A análise dos referenciais teóricos citados pelos entrevistados como orientadores de suas práticas mostra um predomínio das abordagens clínicas individualistas. Assim, também é possível questionar a própria orientação teórica utilizada pelos profissionais, como propõem Yamamoto, Trindade e Oliveira (2002) ao discutir a adequação dessas abordagens, principalmente de cunho individualista, para um trabalho na saúde. 27

27

O autor questiona isso para o trabalho em hospitais, o que aqui considero bem pertinente para as Unidades de Saúde.

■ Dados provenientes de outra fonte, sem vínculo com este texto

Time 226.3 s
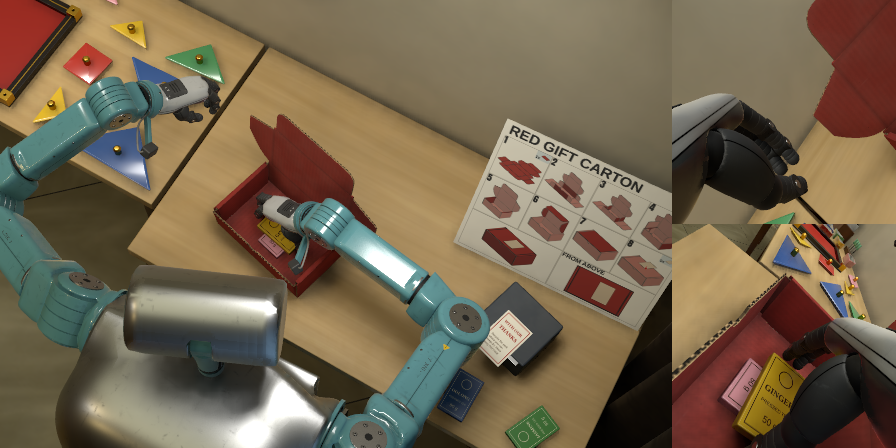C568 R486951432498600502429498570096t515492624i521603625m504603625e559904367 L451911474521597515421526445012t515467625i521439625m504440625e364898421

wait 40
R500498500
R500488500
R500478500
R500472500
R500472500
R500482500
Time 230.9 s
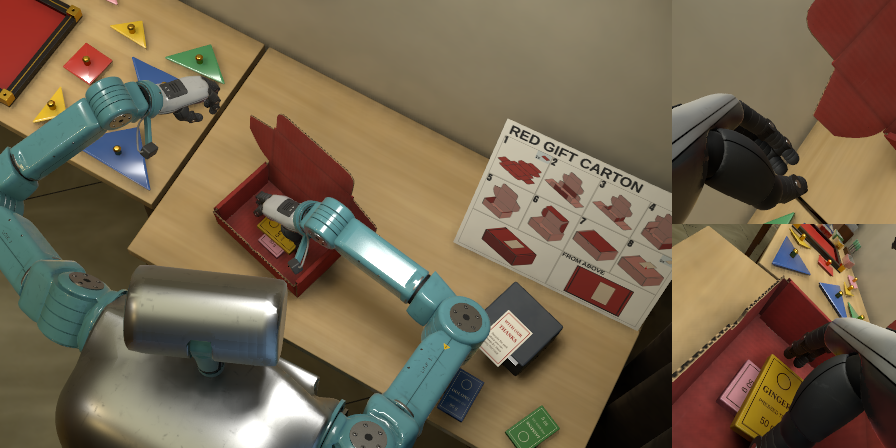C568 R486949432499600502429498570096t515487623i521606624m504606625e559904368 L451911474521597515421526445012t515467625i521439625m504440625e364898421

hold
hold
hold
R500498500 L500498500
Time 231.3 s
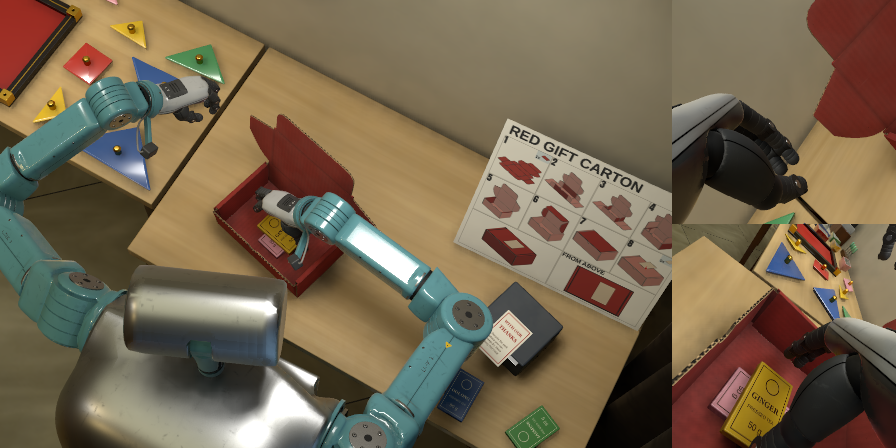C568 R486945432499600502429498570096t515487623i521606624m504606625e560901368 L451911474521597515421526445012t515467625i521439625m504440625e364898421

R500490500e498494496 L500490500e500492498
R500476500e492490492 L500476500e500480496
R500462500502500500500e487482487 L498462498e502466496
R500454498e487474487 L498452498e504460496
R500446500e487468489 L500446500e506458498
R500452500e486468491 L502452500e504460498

Dimenstein (1998) corrobora com esse questionamento ao analisar o modelo de atendimendo que tem sido usado nas Unidades de Saúde pelos psicólogos:

É acerca dessa formação que muitas referências na literatura vêm apontar o fato de estar havendo uma transposição pura e simples do modelo hegemônico de atuação clínica do psicólogo para o setor público, seja postos, centros ou ambulatórios, independentemente dos objetivos dos mesmos e das características da população neles atendida, gerando com isso uma prática inadequada e descontextualizada. Isso significa que há predominantemente a utilização de técnicas psicoterápicas, as quais são tomadas como o único instrumento de trabalho do psicólogo e como portadoras de um valor intrínseco, independente de onde e com quem são utilizados (DIMENSTEIN, 1998, p. 74).

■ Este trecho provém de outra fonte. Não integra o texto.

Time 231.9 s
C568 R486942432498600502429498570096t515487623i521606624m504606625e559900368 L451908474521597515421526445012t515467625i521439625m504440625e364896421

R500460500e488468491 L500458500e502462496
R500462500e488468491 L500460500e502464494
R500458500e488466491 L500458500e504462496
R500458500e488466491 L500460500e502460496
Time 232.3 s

Uma prática pautada nesse modelo explica o que fazer e como fazer, de forma que esse saber fica estagnado ao longo do tempo e perde de vista a questão social, impossibilitando a construção de novas formas de trabalho, pois já existe uma estabelecida, a qual todos devem se enquadrar. Como analisam Yamamoto, Trindade e Oliveira (2002), o grande desafio dos profissionais psicólogos nessa área da saúde é

superar as formas conservadoras de inserção, buscando ampliar seu espaço de atuação, com todas as implicações desse processo (p. 241).

Cabe ressaltar, por fim, que algumas novas formas podem estar sendo gestadas, para além da predominância do atendimento clínico individual. Entretanto, essas rupturas não foram apreendidas pelas entrevistas, sendo necessárias outras investigações para compreender os possíveis novos modos de um fazer profissional que podem não estar inseridos oficialmente nos discursos, mas acontecendo na prática.